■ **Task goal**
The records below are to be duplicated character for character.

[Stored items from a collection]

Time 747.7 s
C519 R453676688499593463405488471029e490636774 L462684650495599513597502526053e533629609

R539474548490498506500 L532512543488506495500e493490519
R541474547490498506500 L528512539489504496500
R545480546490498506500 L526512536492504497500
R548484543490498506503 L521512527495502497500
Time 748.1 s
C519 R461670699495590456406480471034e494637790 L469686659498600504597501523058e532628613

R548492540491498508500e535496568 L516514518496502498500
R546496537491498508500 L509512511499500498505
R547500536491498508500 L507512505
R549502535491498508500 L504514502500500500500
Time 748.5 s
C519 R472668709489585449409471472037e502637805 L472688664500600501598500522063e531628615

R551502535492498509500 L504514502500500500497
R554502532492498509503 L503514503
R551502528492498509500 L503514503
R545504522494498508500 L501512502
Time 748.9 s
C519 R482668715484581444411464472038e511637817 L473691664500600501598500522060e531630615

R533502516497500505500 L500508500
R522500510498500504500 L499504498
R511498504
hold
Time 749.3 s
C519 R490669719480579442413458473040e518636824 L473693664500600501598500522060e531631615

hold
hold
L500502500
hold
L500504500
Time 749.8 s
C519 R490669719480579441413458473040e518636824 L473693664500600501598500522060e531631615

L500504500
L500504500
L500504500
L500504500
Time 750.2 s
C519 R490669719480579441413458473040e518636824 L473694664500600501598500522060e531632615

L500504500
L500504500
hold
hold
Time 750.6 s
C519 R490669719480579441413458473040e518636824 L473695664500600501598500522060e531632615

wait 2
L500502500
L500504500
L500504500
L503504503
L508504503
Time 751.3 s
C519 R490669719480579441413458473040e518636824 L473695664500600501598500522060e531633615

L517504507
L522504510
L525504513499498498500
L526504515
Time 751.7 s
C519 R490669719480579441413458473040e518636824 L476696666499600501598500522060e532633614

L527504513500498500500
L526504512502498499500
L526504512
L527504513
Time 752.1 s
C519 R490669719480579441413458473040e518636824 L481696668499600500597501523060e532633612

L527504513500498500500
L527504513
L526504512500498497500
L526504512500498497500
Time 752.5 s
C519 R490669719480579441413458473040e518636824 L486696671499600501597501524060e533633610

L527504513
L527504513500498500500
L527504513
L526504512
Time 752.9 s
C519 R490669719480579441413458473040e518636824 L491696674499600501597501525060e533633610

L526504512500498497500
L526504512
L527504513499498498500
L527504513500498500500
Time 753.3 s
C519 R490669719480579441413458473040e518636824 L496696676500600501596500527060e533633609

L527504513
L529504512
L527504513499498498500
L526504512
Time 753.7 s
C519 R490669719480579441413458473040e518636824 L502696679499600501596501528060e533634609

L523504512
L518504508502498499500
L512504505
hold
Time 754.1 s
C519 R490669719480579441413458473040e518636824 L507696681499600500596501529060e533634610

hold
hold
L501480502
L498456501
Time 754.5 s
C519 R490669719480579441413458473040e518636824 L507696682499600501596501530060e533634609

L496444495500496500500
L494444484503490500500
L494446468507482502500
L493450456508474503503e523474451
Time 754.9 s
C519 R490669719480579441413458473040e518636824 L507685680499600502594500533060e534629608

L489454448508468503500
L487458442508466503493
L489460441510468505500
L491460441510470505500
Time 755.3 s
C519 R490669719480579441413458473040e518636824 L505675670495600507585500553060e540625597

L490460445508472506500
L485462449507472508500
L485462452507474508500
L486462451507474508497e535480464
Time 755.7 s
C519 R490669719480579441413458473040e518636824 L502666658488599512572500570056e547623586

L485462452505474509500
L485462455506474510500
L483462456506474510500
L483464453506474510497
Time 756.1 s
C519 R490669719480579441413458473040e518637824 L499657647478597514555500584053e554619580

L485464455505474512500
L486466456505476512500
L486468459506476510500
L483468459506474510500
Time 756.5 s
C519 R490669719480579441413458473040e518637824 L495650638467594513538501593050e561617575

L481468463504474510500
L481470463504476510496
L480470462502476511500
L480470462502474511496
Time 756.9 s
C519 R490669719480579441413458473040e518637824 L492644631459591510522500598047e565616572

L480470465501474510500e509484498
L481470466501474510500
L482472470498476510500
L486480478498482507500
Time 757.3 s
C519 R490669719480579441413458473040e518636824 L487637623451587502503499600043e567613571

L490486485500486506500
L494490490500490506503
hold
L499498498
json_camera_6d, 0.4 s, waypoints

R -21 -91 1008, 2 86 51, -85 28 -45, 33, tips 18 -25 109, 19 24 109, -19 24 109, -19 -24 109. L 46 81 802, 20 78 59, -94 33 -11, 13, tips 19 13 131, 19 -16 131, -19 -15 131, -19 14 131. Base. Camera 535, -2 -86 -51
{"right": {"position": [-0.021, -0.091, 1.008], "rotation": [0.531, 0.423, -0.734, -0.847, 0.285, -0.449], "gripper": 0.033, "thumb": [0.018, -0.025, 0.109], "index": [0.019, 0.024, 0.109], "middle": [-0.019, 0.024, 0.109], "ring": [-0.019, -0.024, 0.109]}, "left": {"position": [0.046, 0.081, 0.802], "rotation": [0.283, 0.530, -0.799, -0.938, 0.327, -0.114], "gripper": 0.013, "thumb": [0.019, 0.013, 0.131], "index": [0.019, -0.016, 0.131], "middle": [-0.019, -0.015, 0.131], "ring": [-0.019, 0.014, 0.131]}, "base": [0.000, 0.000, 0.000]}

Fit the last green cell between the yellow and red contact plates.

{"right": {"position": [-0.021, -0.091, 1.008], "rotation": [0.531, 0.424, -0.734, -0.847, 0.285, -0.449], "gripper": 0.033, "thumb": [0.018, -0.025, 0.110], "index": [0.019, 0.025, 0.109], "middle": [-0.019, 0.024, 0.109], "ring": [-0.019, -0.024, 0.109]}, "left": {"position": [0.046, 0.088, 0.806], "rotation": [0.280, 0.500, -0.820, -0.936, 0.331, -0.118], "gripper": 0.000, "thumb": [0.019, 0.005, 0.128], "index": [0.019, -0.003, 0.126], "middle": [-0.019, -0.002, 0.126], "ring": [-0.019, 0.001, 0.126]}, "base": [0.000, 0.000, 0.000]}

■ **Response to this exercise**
Time 747.7 s
C519 R453676688499593463405488471029e490636774 L462684650495599513597502526053e533629609

R539474548490498506500 L532512543488506495500e493490519
R541474547490498506500 L528512539489504496500
R545480546490498506500 L526512536492504497500
R548484543490498506503 L521512527495502497500
Time 748.1 s
C519 R461670699495590456406480471034e494637790 L469686659498600504597501523058e532628613

R548492540491498508500e535496568 L516514518496502498500
R546496537491498508500 L509512511499500498505
R547500536491498508500 L507512505
R549502535491498508500 L504514502500500500500
Time 748.5 s
C519 R472668709489585449409471472037e502637805 L472688664500600501598500522063e531628615

R551502535492498509500 L504514502500500500497
R554502532492498509503 L503514503
R551502528492498509500 L503514503
R545504522494498508500 L501512502
Time 748.9 s
C519 R482668715484581444411464472038e511637817 L473691664500600501598500522060e531630615

R533502516497500505500 L500508500
R522500510498500504500 L499504498
R511498504
hold
Time 749.3 s
C519 R490669719480579442413458473040e518636824 L473693664500600501598500522060e531631615

hold
hold
L500502500
hold
L500504500
Time 749.8 s
C519 R490669719480579441413458473040e518636824 L473693664500600501598500522060e531631615

L500504500
L500504500
L500504500
L500504500
Time 750.2 s
C519 R490669719480579441413458473040e518636824 L473694664500600501598500522060e531632615

L500504500
L500504500
hold
hold
Time 750.6 s
C519 R490669719480579441413458473040e518636824 L473695664500600501598500522060e531632615

wait 2
L500502500
L500504500
L500504500
L503504503
L508504503
Time 751.3 s
C519 R490669719480579441413458473040e518636824 L473695664500600501598500522060e531633615

L517504507
L522504510
L525504513499498498500
L526504515
Time 751.7 s
C519 R490669719480579441413458473040e518636824 L476696666499600501598500522060e532633614

L527504513500498500500
L526504512502498499500
L526504512
L527504513
Time 752.1 s
C519 R490669719480579441413458473040e518636824 L481696668499600500597501523060e532633612

L527504513500498500500
L527504513
L526504512500498497500
L526504512500498497500
Time 752.5 s
C519 R490669719480579441413458473040e518636824 L486696671499600501597501524060e533633610

L527504513
L527504513500498500500
L527504513
L526504512
Time 752.9 s
C519 R490669719480579441413458473040e518636824 L491696674499600501597501525060e533633610

L526504512500498497500
L526504512
L527504513499498498500
L527504513500498500500
Time 753.3 s
C519 R490669719480579441413458473040e518636824 L496696676500600501596500527060e533633609

L527504513
L529504512
L527504513499498498500
L526504512
Time 753.7 s
C519 R490669719480579441413458473040e518636824 L502696679499600501596501528060e533634609

L523504512
L518504508502498499500
L512504505
hold
Time 754.1 s
C519 R490669719480579441413458473040e518636824 L507696681499600500596501529060e533634610

hold
hold
L501480502
L498456501
Time 754.5 s
C519 R490669719480579441413458473040e518636824 L507696682499600501596501530060e533634609

L496444495500496500500
L494444484503490500500
L494446468507482502500
L493450456508474503503e523474451
Time 754.9 s
C519 R490669719480579441413458473040e518636824 L507685680499600502594500533060e534629608

L489454448508468503500
L487458442508466503493
L489460441510468505500
L491460441510470505500
Time 755.3 s
C519 R490669719480579441413458473040e518636824 L505675670495600507585500553060e540625597

L490460445508472506500
L485462449507472508500
L485462452507474508500
L486462451507474508497e535480464
Time 755.7 s
C519 R490669719480579441413458473040e518636824 L502666658488599512572500570056e547623586

L485462452505474509500
L485462455506474510500
L483462456506474510500
L483464453506474510497
Time 756.1 s
C519 R490669719480579441413458473040e518637824 L499657647478597514555500584053e554619580

L485464455505474512500
L486466456505476512500
L486468459506476510500
L483468459506474510500
Time 756.5 s
C519 R490669719480579441413458473040e518637824 L495650638467594513538501593050e561617575

L481468463504474510500
L481470463504476510496
L480470462502476511500
L480470462502474511496
Time 756.9 s
C519 R490669719480579441413458473040e518637824 L492644631459591510522500598047e565616572

L480470465501474510500e509484498
L481470466501474510500
L482472470498476510500
L486480478498482507500
Time 757.3 s
C519 R490669719480579441413458473040e518636824 L487637623451587502503499600043e567613571

L490486485500486506500
L494490490500490506503
hold
L499498498
json_camera_6d, 0.4 s, waypoints

R -21 -91 1008, 2 86 51, -85 28 -45, 33, tips 18 -25 109, 19 24 109, -19 24 109, -19 -24 109. L 46 81 802, 20 78 59, -94 33 -11, 13, tips 19 13 131, 19 -16 131, -19 -15 131, -19 14 131. Base. Camera 535, -2 -86 -51
{"right": {"position": [-0.021, -0.091, 1.008], "rotation": [0.531, 0.423, -0.734, -0.847, 0.285, -0.449], "gripper": 0.033, "thumb": [0.018, -0.025, 0.109], "index": [0.019, 0.024, 0.109], "middle": [-0.019, 0.024, 0.109], "ring": [-0.019, -0.024, 0.109]}, "left": {"position": [0.046, 0.081, 0.802], "rotation": [0.283, 0.530, -0.799, -0.938, 0.327, -0.114], "gripper": 0.013, "thumb": [0.019, 0.013, 0.131], "index": [0.019, -0.016, 0.131], "middle": [-0.019, -0.015, 0.131], "ring": [-0.019, 0.014, 0.131]}, "base": [0.000, 0.000, 0.000]}

Fit the last green cell between the yellow and red contact plates.

{"right": {"position": [-0.021, -0.091, 1.008], "rotation": [0.531, 0.424, -0.734, -0.847, 0.285, -0.449], "gripper": 0.033, "thumb": [0.018, -0.025, 0.110], "index": [0.019, 0.025, 0.109], "middle": [-0.019, 0.024, 0.109], "ring": [-0.019, -0.024, 0.109]}, "left": {"position": [0.046, 0.088, 0.806], "rotation": [0.280, 0.500, -0.820, -0.936, 0.331, -0.118], "gripper": 0.000, "thumb": [0.019, 0.005, 0.128], "index": [0.019, -0.003, 0.126], "middle": [-0.019, -0.002, 0.126], "ring": [-0.019, 0.001, 0.126]}, "base": [0.000, 0.000, 0.000]}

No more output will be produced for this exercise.